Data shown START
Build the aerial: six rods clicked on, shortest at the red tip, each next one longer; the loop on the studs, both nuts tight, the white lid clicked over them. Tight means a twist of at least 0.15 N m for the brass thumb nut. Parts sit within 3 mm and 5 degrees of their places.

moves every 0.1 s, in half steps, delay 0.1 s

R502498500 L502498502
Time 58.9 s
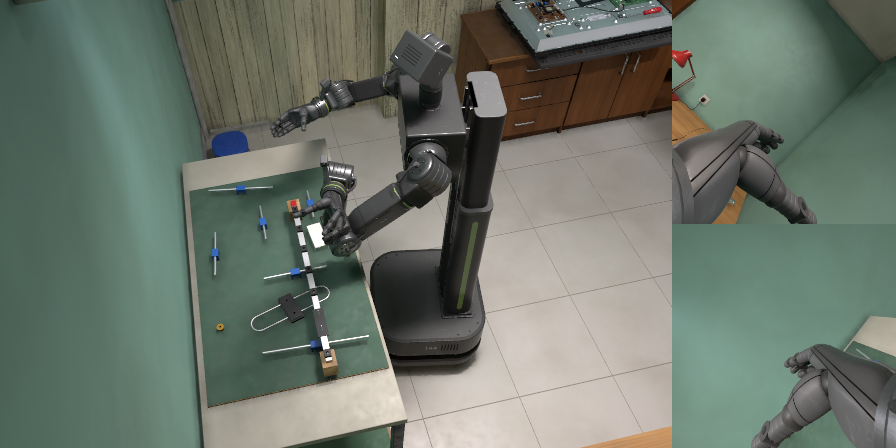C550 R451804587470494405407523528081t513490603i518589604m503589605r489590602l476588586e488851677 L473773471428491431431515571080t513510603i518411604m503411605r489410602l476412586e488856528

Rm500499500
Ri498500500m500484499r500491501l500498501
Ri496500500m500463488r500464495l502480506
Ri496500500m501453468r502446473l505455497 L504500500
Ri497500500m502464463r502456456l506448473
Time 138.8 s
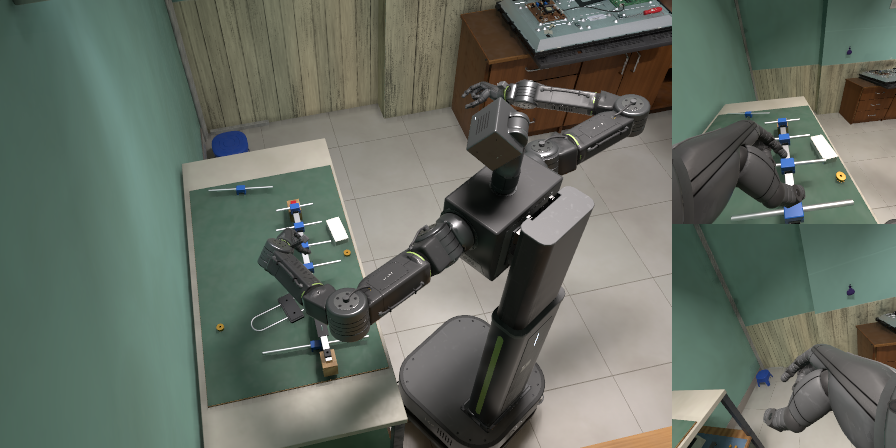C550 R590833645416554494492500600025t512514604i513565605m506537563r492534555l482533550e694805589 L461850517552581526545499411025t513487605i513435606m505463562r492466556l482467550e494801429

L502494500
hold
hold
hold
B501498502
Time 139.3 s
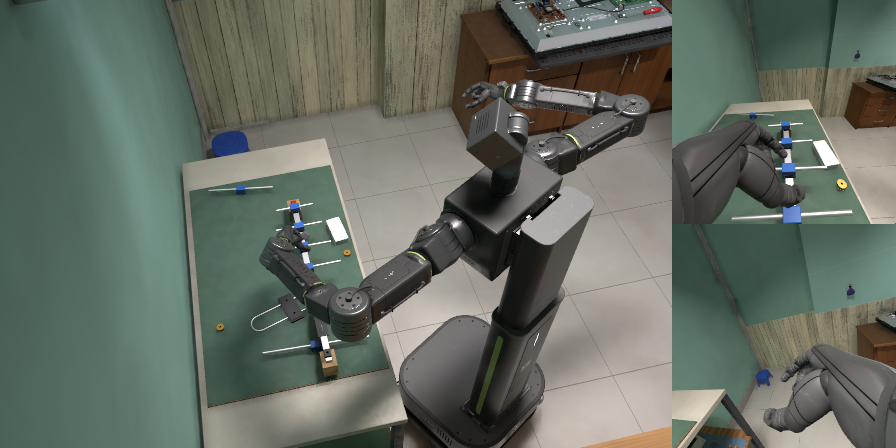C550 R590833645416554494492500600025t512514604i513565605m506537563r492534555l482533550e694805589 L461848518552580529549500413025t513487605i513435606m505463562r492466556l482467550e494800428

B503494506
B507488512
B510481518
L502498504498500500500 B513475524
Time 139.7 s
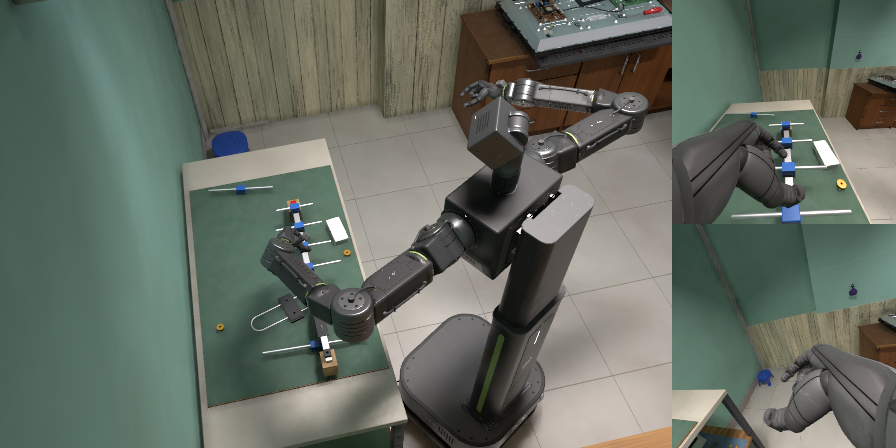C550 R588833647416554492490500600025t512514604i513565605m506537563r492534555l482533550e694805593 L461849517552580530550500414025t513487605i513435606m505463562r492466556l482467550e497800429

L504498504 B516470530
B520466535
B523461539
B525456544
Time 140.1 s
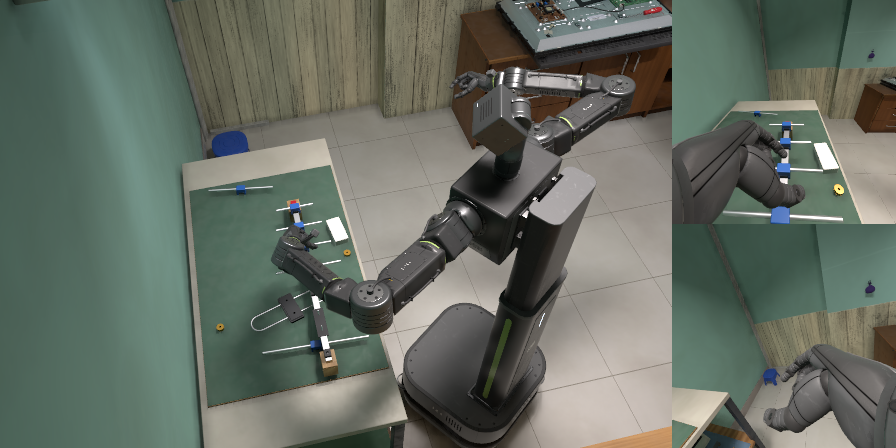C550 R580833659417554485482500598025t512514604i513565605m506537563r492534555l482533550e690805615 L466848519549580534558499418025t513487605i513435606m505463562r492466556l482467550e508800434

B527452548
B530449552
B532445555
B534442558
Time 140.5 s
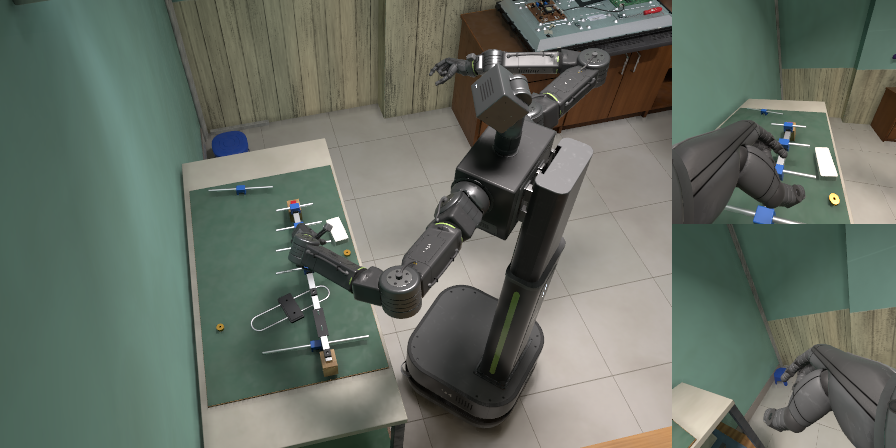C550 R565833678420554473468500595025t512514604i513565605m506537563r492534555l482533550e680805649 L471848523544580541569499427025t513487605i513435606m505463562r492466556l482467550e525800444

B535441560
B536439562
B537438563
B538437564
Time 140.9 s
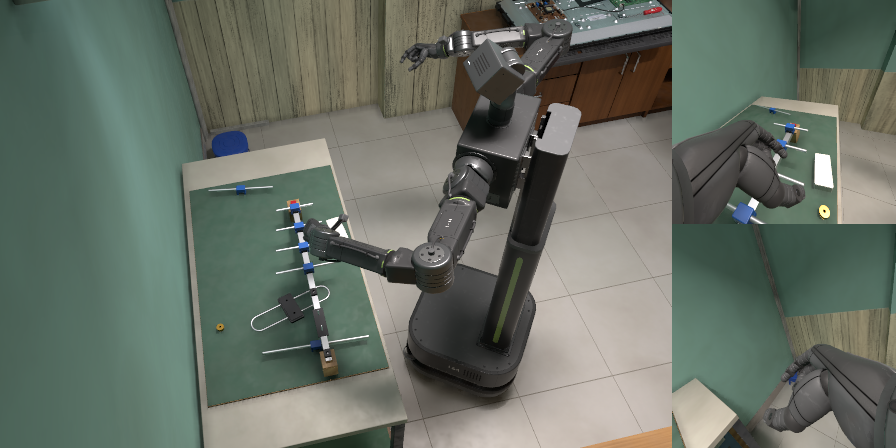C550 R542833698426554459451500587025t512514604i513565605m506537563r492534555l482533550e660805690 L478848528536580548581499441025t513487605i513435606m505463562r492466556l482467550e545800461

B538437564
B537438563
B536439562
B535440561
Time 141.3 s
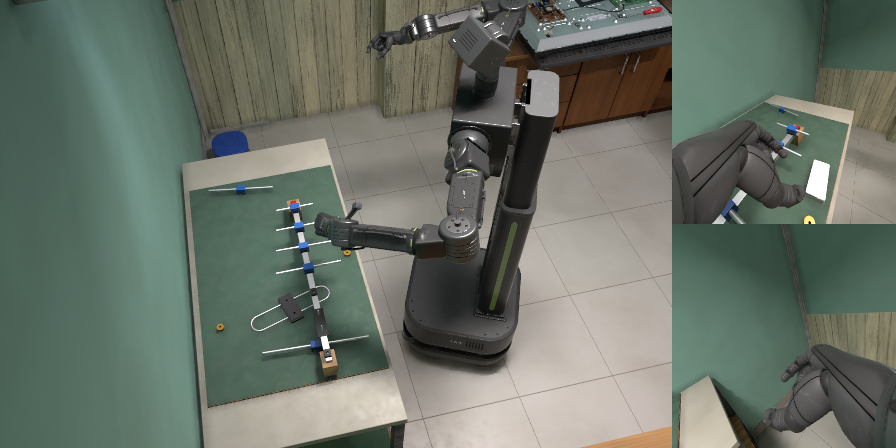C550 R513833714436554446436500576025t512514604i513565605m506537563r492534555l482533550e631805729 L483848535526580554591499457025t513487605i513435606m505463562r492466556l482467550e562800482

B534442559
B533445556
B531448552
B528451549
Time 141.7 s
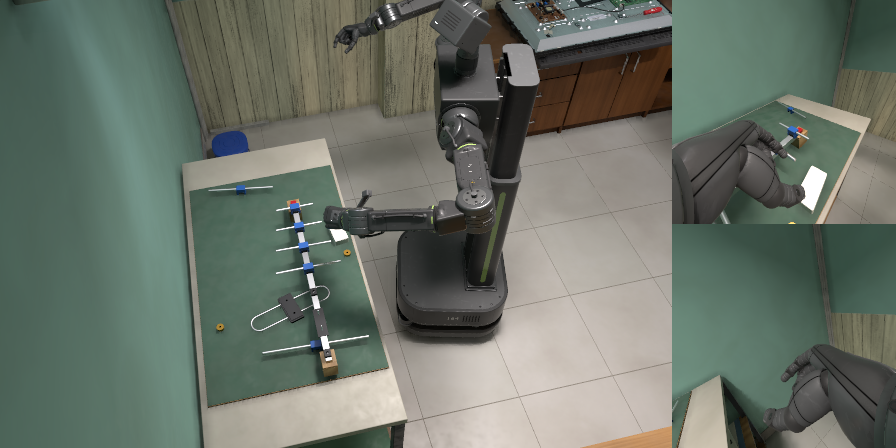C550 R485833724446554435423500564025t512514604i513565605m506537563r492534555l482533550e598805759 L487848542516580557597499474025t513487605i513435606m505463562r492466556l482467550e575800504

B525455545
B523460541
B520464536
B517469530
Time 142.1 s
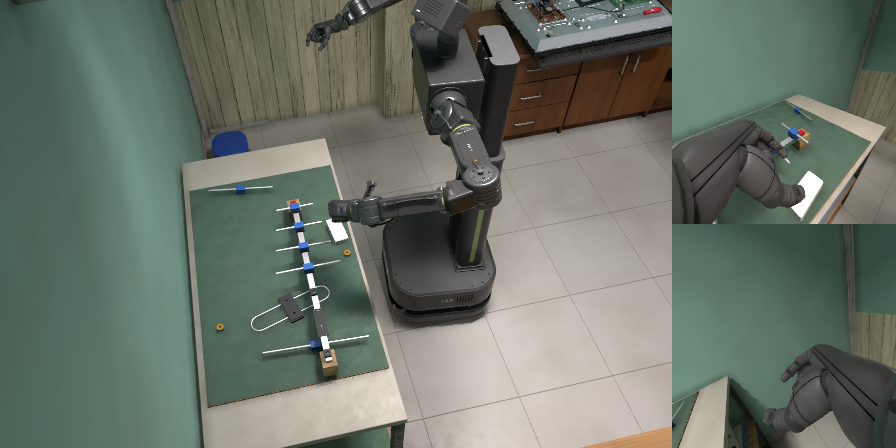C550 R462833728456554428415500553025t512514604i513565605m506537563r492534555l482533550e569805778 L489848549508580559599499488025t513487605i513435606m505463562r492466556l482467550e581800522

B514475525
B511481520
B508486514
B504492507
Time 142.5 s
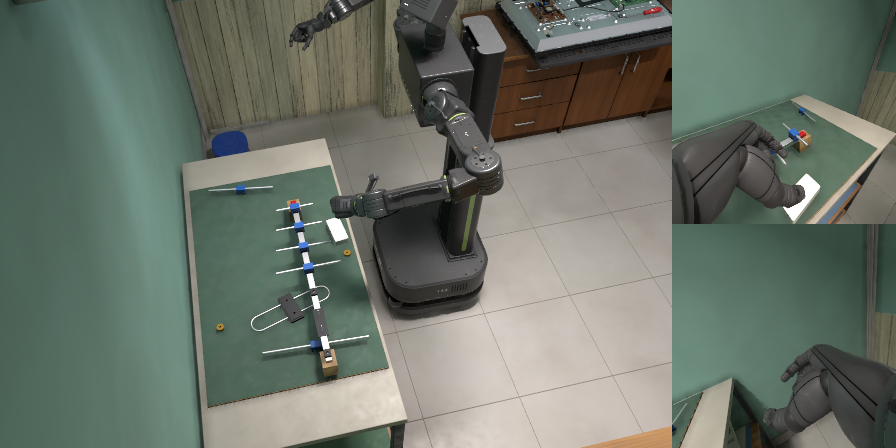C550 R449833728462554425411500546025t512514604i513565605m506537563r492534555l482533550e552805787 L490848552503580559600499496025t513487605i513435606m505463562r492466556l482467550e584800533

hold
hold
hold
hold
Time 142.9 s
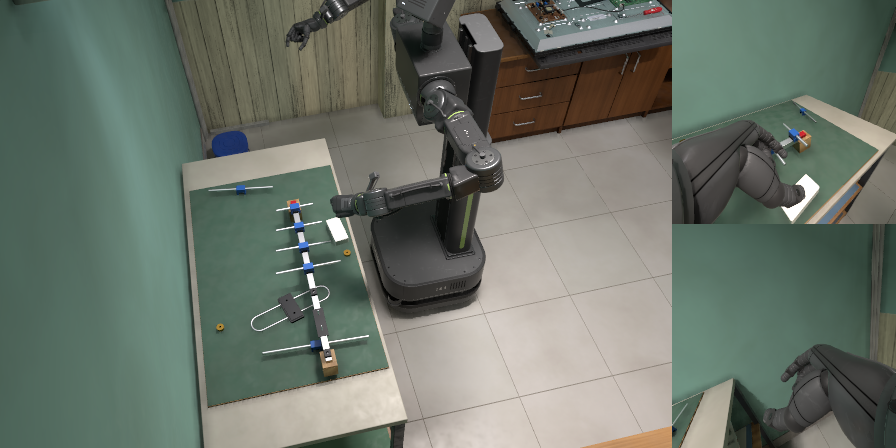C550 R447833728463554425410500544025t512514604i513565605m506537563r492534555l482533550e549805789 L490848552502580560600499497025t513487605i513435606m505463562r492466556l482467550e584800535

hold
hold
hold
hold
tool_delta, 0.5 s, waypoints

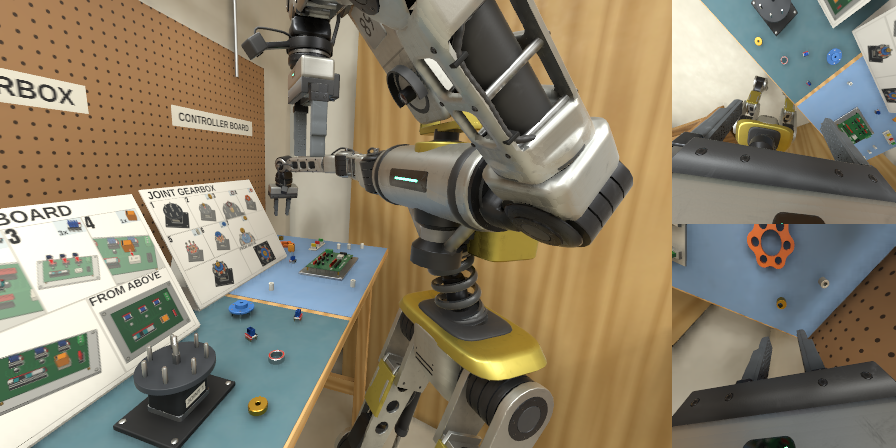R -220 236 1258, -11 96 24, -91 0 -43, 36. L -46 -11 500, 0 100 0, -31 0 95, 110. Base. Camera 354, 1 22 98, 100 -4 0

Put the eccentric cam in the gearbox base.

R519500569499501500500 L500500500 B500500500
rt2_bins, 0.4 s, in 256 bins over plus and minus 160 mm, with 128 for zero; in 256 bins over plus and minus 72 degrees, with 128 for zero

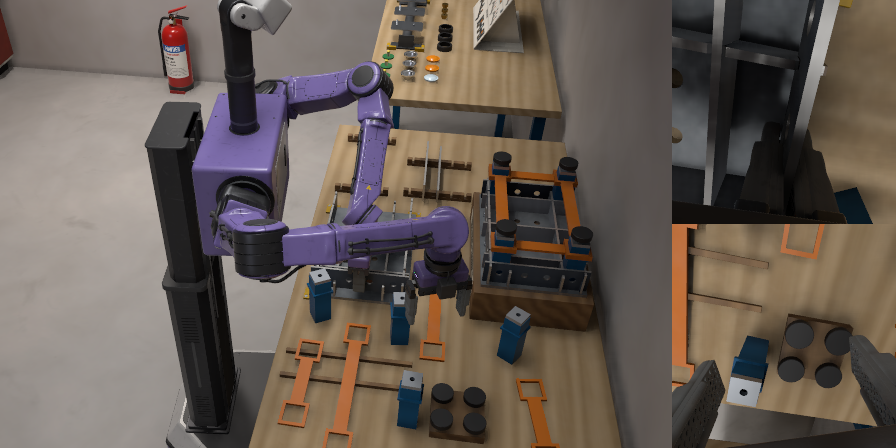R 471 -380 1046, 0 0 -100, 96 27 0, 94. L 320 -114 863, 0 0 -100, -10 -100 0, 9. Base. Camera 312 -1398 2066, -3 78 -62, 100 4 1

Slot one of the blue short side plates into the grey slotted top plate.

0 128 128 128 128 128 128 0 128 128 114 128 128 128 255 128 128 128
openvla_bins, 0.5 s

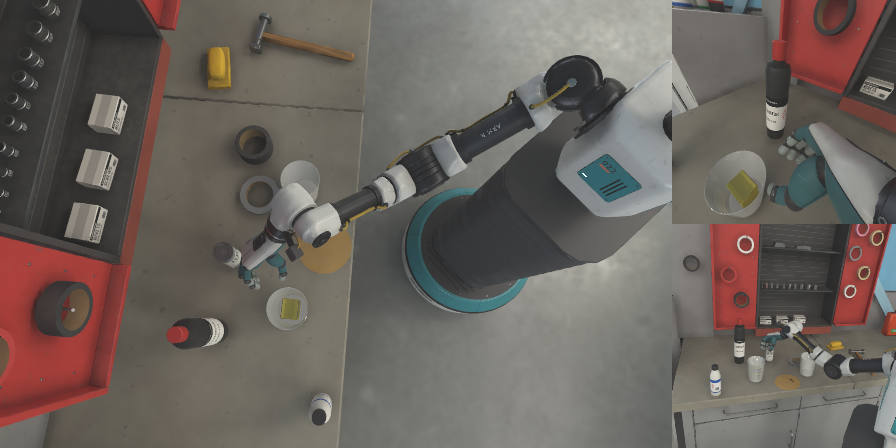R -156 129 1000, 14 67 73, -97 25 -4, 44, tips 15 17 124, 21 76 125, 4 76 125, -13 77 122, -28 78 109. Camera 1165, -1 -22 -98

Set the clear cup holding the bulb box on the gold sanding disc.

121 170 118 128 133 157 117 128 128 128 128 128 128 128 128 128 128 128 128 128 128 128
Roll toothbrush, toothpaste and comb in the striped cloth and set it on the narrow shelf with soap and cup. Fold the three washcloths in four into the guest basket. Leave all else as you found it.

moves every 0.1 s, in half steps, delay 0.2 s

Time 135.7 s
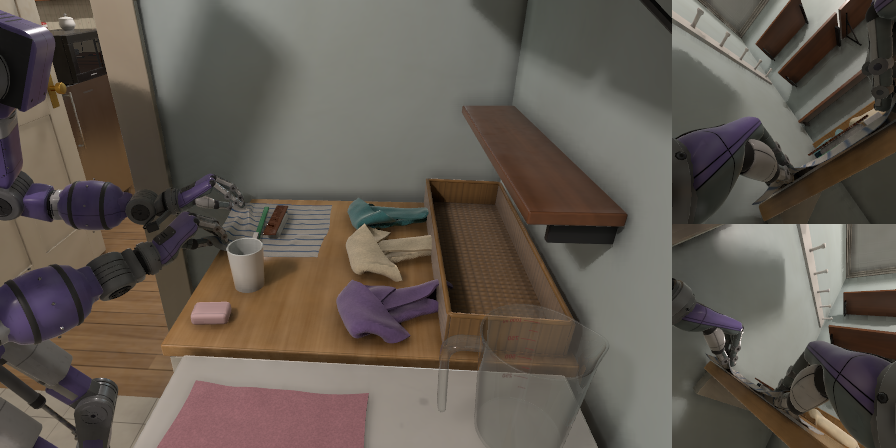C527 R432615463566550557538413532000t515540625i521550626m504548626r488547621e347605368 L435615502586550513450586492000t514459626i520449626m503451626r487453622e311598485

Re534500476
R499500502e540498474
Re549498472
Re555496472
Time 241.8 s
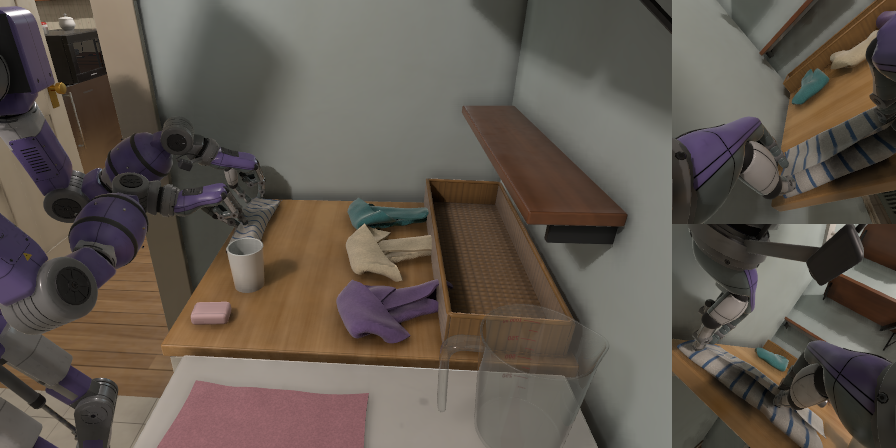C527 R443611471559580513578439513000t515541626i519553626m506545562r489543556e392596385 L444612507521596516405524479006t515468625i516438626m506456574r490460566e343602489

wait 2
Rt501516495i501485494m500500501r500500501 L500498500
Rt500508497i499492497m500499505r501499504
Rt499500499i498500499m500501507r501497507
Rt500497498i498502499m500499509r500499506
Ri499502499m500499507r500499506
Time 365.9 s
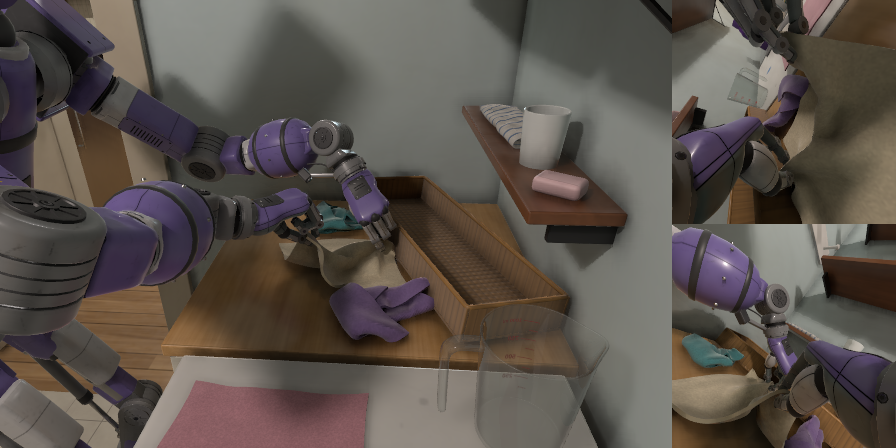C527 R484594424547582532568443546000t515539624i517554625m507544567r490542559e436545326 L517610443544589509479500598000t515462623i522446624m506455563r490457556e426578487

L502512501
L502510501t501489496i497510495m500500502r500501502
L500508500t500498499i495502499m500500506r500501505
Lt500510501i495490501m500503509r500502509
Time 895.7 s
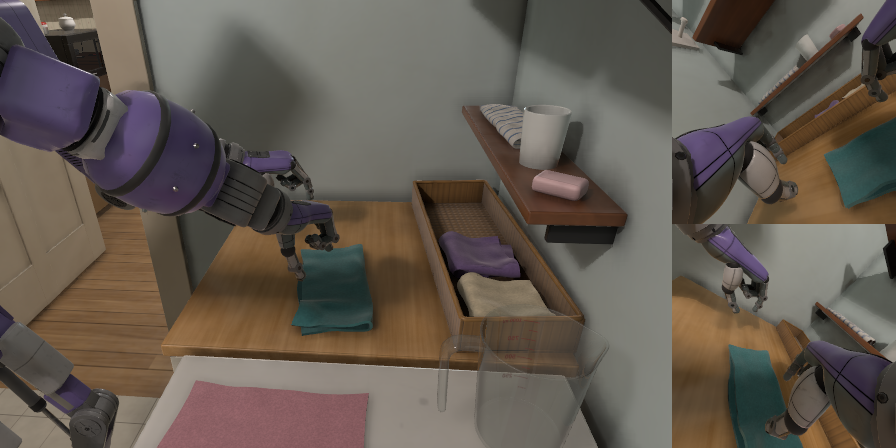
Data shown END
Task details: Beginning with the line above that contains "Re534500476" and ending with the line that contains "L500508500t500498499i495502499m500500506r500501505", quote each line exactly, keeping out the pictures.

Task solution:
Re534500476
R499500502e540498474
Re549498472
Re555496472
Time 241.8 s
C527 R443611471559580513578439513000t515541626i519553626m506545562r489543556e392596385 L444612507521596516405524479006t515468625i516438626m506456574r490460566e343602489

wait 2
Rt501516495i501485494m500500501r500500501 L500498500
Rt500508497i499492497m500499505r501499504
Rt499500499i498500499m500501507r501497507
Rt500497498i498502499m500499509r500499506
Ri499502499m500499507r500499506
Time 365.9 s
C527 R484594424547582532568443546000t515539624i517554625m507544567r490542559e436545326 L517610443544589509479500598000t515462623i522446624m506455563r490457556e426578487

L502512501
L502510501t501489496i497510495m500500502r500501502
L500508500t500498499i495502499m500500506r500501505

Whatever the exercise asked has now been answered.